A very nice T-Shirt. I especially like the Comments (0) part ;-)

There has been some controversy over a recently released service which claims to tell you if your credicard number of social-security number has been compromised. While I understand (and agree with) all the arguments brought against it, I would like to point out that the risk of exposing the data can be reduced by storing its (salted) hash and not storing any relation between them (like this CC# and SS# belong to the same person) even if this was available in the source. I find it curious that nowhere in their FAQ is this mentioned, which leads me to believe that they are not using it, in which case panic, panic, panic since your security companies are dumb! (A side not: hashing, even with salt, is not the ultimate solutions since if somebody breaks into their site they will probably have access to the salt(s) and the key space is small - 9 digits for SS# and 15-19 digits for CC# - so that a brute-force attack is feasible). This is a dumb idea.

On episode 211 of .NET Rocks they interviewed Raymond Chen, a very smart programmer / blogger (and now book author) from Microsoft. Worth listening to!

Via Limite Exposure: a long list of online network tools. I didn't had time to look at them all, but I very much liked the homepage of Team Cymru with many useful tools and explanations of the lesser known aspects of networking, the robtex swiss army knife which includes a linkable GIF (yes GIF, not Javascript or Flash!) that displays information about the user (you can see an example below) and, which lists different sites offering online traceroute services by country. PeeringDB is also very interesting, but it seems that IPSs (event the big players) from Romania are not well covered (most probably because this is a system which builds upon individuals contributing and not automatic datamining). And last but not least: Vendor/Ethernet MAC Address Lookup and Search.


Being a keyboard junky myself, this seems a very interesting product!

Java is (currently) the ultimate cross-platform application platform, but also the ultimate cross-platform exploitation engine. So follow SANS's advice and make sure that you update / remove the old version. On a related note: Microsoft came out with something called WPF/E (Windows Presentation Foundation/Everywhere) which is something similar to Flash. What is very interesting is that the download is small (much like the Flash player), no managed code (ergo no need for a 22MB .NET framework) and support for alternative platforms (both in browsers - ie. Firefox - and platforms - they currently support Mac OSX but plans to support Linux are already announced). What is exciting about it is that they included the WMV / WMA decoder in it, so there is an other largely available technology to distribute multimedia content on the web! (Listen to the Hanselminutes show covering it)
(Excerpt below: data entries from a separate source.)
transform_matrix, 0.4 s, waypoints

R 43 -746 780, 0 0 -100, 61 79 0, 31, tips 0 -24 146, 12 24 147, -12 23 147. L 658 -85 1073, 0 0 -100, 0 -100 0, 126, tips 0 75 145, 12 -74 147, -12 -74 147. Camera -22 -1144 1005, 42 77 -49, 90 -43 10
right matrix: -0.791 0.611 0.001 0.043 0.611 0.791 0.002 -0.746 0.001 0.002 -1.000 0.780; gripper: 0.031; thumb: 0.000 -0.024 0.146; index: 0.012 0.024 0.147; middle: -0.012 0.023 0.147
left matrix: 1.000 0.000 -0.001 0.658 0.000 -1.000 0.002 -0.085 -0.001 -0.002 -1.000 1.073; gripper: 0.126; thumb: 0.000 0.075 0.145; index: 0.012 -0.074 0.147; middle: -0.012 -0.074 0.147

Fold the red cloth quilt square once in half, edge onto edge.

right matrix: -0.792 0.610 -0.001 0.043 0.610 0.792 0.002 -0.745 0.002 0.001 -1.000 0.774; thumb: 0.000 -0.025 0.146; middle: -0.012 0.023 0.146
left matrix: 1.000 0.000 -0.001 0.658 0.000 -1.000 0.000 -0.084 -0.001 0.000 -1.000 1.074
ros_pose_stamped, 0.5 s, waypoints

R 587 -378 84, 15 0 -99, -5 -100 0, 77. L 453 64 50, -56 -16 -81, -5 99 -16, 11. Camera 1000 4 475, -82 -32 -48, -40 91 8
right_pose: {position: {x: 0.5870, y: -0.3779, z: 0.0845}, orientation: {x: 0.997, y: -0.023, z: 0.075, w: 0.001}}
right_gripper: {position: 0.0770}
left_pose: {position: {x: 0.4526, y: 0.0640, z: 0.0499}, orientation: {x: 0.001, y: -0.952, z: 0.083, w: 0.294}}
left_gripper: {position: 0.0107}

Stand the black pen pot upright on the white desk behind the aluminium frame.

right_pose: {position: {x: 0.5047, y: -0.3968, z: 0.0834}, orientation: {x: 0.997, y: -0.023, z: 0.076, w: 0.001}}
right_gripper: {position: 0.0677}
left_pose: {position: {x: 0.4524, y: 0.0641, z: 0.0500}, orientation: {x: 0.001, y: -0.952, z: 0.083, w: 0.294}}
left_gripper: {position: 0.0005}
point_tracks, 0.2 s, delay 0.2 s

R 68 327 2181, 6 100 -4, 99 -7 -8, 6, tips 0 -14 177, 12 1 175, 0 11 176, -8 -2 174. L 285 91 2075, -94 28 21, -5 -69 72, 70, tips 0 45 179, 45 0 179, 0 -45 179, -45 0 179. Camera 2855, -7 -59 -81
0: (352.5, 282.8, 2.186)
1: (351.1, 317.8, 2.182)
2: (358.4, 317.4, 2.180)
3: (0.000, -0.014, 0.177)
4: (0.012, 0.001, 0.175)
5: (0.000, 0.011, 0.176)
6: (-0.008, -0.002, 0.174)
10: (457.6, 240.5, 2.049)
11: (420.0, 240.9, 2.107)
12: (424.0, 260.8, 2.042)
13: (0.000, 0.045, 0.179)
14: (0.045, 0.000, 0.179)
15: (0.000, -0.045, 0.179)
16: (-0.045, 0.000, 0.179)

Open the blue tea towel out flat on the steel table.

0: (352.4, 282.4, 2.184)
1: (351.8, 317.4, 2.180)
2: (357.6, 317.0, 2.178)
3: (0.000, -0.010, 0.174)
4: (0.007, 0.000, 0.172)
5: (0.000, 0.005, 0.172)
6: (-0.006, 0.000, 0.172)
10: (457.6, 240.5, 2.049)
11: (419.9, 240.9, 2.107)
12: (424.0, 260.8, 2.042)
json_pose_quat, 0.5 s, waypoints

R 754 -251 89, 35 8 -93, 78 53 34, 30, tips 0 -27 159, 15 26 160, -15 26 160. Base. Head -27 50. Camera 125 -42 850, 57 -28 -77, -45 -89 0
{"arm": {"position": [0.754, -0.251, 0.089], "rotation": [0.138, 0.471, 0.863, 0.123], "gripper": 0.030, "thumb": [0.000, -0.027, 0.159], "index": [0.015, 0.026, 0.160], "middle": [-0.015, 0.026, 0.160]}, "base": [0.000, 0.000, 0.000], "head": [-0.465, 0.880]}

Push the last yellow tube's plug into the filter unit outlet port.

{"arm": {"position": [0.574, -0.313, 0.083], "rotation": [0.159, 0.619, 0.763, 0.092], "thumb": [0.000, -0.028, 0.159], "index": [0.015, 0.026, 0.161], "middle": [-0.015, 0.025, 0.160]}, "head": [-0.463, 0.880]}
A russian researcher (I put the work in quotes because he is more of a teen whose biggest wish is to brag) claims to created an undetectable rootkit called Unreal. My thoughts are:

  • EP_X0FF and the likes should get a first life. Somebody who is incapable of logical reasoning, who calls killing an utility bypassing it and tries to chat with anybody he believes to be a girl is not somebody who should be taken seriously (and neither should their product).
  • It is surprisingly how little attention the practice of running as limited user (as opposed to Administrator) gets both from security companies who don't even mention it in their list of steps you can take to be more safe and from Microsoft itself. It is even more surprising if you think about the fact that running as limited user eliminates the possibility of getting infected by (kernel) rootkits and makes your security products immune to tampering from malware, so that they don't have to use dirty and risky hacks to achieve this. Not yet convinced? Think about this: you get all this security for free (if you purchased Windows :-D), most programs have no or very little problem running under limited accounts and Microsoft has now a free program which can be used to quickly diagnose problems with ill-behaved programs.
  • There is of course the whole issue of ethical conflict, an other reason to ignore EP_XOFF and the likes.
  • There will never be a generic detection for rootkits, because any detection will have to run in the same security domain as the rootkit (we suppose that the tool is used after the fact). Much like the good old DOS days and the advice is the same: boot from a clean media (floppy in the old days, CD-ROM today) and do a scan from there. The big difference is however that we have the technological possibility to confine the malware: it is called protected mode. All you have to do is to run an operating system capable of using it (which is true for all the current ones, including Windows, Linux, the BSD variants, Mac OSX, etc) and configure it properly so that you don't use the Administrator / root account!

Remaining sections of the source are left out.